The effect of MoAlB substitutions on the oxidation behavior of ZrB₂-SiC Composites at 1600 °C

ZrB₂-SiC ceramics are potential candidates for thermal protection materials for re-entry and hypersonic vehicles. Phases are typically added to ZrB₂-SiC to enhance the oxidation resistance of the material. MoAlB is an attractive nanolaminated ternary boride compound. Due to its damage tolerance, crack healing ability, and good oxidation resistance, MoAlB is a promising material for high-temperature applications.

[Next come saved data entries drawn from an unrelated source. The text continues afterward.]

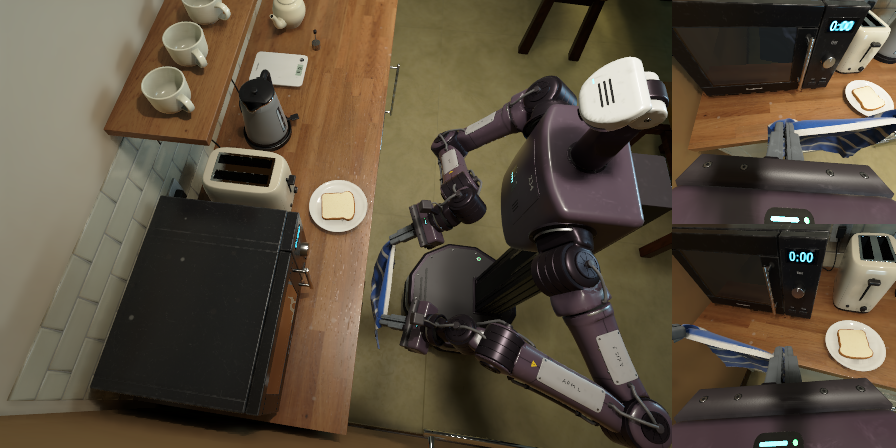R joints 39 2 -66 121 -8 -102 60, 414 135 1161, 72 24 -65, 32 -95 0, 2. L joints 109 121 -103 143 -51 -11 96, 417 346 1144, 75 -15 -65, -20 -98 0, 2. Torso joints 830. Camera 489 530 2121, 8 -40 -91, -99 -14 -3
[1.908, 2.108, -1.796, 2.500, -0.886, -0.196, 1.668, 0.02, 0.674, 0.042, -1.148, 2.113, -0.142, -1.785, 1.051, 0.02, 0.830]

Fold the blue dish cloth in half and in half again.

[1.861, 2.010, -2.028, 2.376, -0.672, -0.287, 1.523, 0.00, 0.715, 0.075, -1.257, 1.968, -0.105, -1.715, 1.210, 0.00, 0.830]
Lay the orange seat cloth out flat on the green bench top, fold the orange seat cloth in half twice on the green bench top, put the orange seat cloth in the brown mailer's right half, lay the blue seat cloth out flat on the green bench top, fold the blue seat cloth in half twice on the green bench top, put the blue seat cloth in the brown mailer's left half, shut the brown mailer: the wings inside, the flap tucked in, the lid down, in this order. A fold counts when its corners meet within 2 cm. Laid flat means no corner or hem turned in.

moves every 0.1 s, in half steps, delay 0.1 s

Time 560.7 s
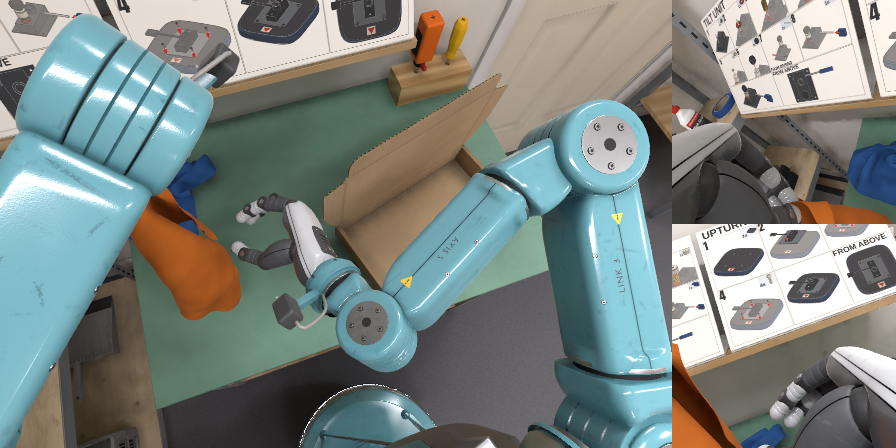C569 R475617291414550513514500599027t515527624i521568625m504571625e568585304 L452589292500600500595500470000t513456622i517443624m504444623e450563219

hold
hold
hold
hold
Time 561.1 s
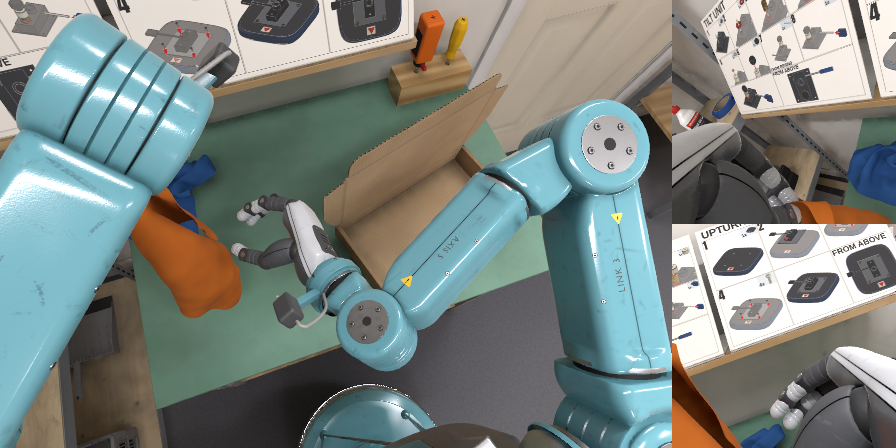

Therefore, the effect of MoAlB substitution on the oxidation of ZrB₂-SiC at 1600 °C for 10 h was evaluated. Five samples with different MoAlB contents (0 vol%, 4 vol%, 8 vol%, 12 vol%, 16 vol%) were prepared. The results indicate that ZrB₂-SiC-8vol%MoAlB exhibits improved oxidation resistance compared to ZrB₂-SiC. After being oxidized at 1600 °C for 10 h, the thickness of the oxide layer on ZrB₂-SiC-8vol%MoAlB was significantly smaller than that on ZrB₂-SiC. The thickness of the oxide layer in ZrB₂-SiC was 250 μm, while the thickness of the oxide layer in ZrB₂-SiC-8vol%MoAlB was 108 μm. The formation of dendritic crystals on the surface of ZrB₂-SiC-4vol%MoAlB destroys the oxide layer, leading to a decrease in the oxidation resistance of material. The mass gain of ZrB₂-SiC-12vol%MoAlB and ZrB₂-SiC-16vol%MoAlB is greater, and the oxidation layer is thicker, indicating a lower oxidation resistance.